Overcooked Overcome

Sitting in a restaurant with my dining companion, after a less than wonderful dinner, I was contemplating the credit card receipts I had just been given to sign. The first one was for $126.30, but this total had been crossed out. The second one was labeled “Final” and was for $96.46.

When Ray, our exceptional waiter, had handed me the bill, he mentioned that he had shared our food complaints with the manager who had decided to offer us a discount. Now I considered how much to tip.

We wound up at this restaurant because I happened to receive a $20 off coupon for it. Testimonials gave the food good reviews, it was not too far away, and they had outdoor seating…perfect for the beautiful evening. And as an inveterate restaurant explorer, I’m always up for the adventure of trying a new place.

Things started off nicely. We were seated at an outside table with a beautiful view of the surrounding hills. The restaurant had a small but interesting wine list that yielded a good Ravenswood Zinfandel. The menu was eclectic with a number of dishes that especially caught our attention.

Ray was friendly, knowledgeable, and patient as he answered our questions about the food, the restaurant, and where he had worked previously.

Unfortunately, while the setting was quite nice, the waiter wonderful, and the menu interesting…the food was a different story. When my companion’s lobster bisque arrived, it looked like crab soup. And tasted like it.

We called Ray over and asked him about this. He clarified that this was, in fact, the lobster bisque but it had some other things in it. Without pause he offered to replace it with another appetizer. Within a few moments, a nice onion soup appeared.

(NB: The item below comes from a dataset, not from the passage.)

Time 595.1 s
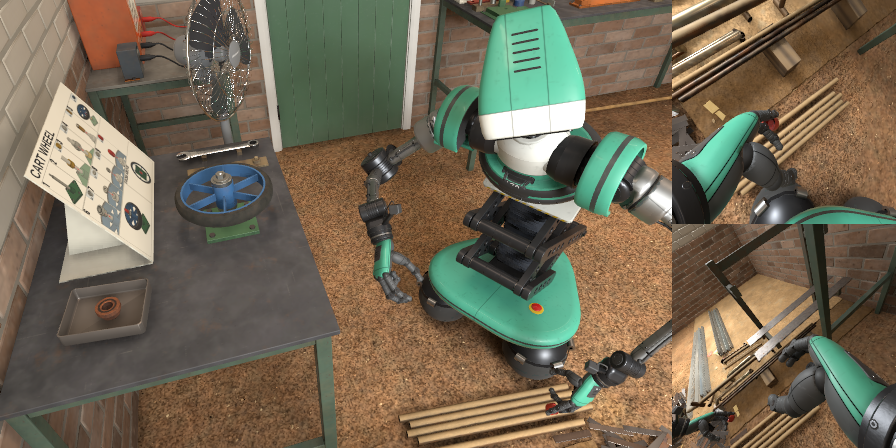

Then the entrées arrived. The flatbread was burned and the rare steak I had ordered was clearly well done…not a bit of pink and oozing juices to be found.

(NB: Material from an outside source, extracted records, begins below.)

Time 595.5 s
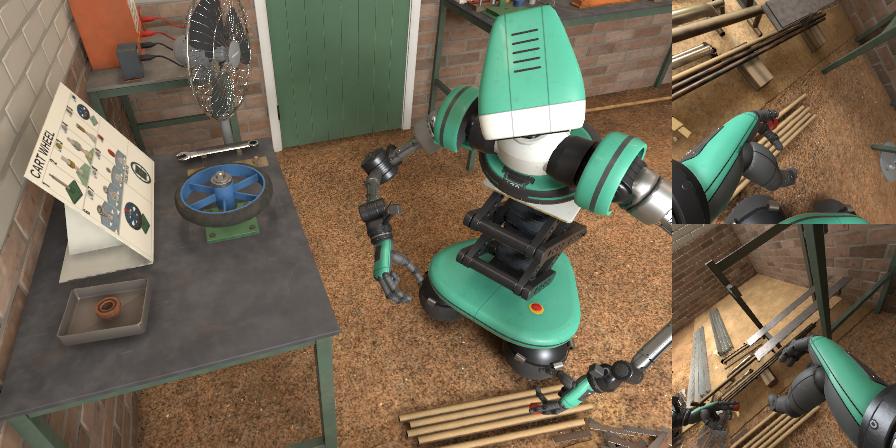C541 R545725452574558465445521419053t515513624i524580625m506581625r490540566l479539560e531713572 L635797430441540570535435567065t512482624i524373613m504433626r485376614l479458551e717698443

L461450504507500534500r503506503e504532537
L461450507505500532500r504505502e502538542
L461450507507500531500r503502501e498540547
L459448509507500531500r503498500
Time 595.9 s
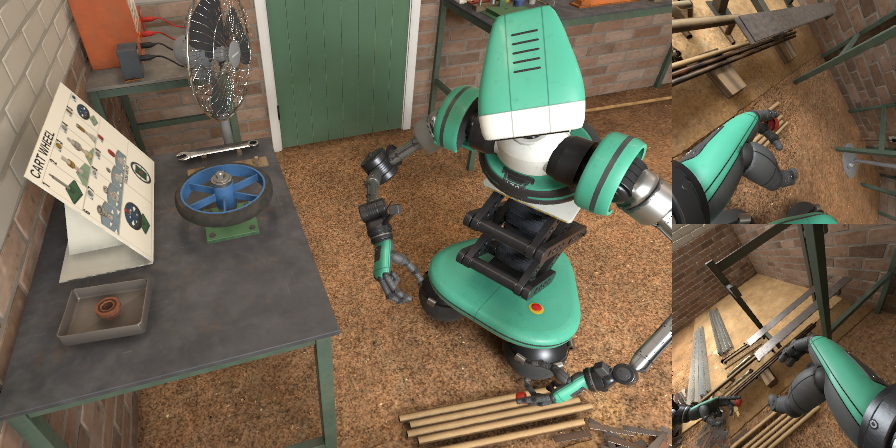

I have a number of famous chefs as clients. All have told me that if I ever find anything wrong in their restaurants, I should tell them immediately, as that’s the only way they’ll know that something needs fixing. With this request in mind, we decided to politely offer some helpful comments.

When Ray returned, we shared our further dismay at the entrees and told him my chefs’ story. He immediately offered to replace the dinners. We declined and said we would make do with what we had, but added that he really needed to talk to the chef.

When he brought the discounted bill, he explained that he had found out what happened to the steak. Seems someone else had ordered the same dinner at the same time and the plates got confused. One of the other waiters had a woman complaining about her rare steak as we were discussing my overcooked one.

As we were leaving the restaurant, we discussed our experience. We decided to return sometime and give them another chance. Why? Perhaps we showed up on the chef’s bad day. But mostly because their service was great and the manager, unasked, handled our problem in a satisfactory way.

Absent such customer service the restaurant would have wound up with their name in this missive and my not-so-nice review on Trip Advisor (where I seem to be a highly rated reviewer…meaning lots of people read my reviews).

Great customer service can overcome all kinds of problems and stop bad publicity in its tracks. Poor customer service and at best you’ve forever lost that customer; at worst, you’ve lost a lot of business when their story is widely shared.

As for Ray, I figure he must have been thinking he was going to end up with a miserly tip or perhaps nothing at all. Imagine his surprise to find that in spite of the food problems his performance earned him a generous reward.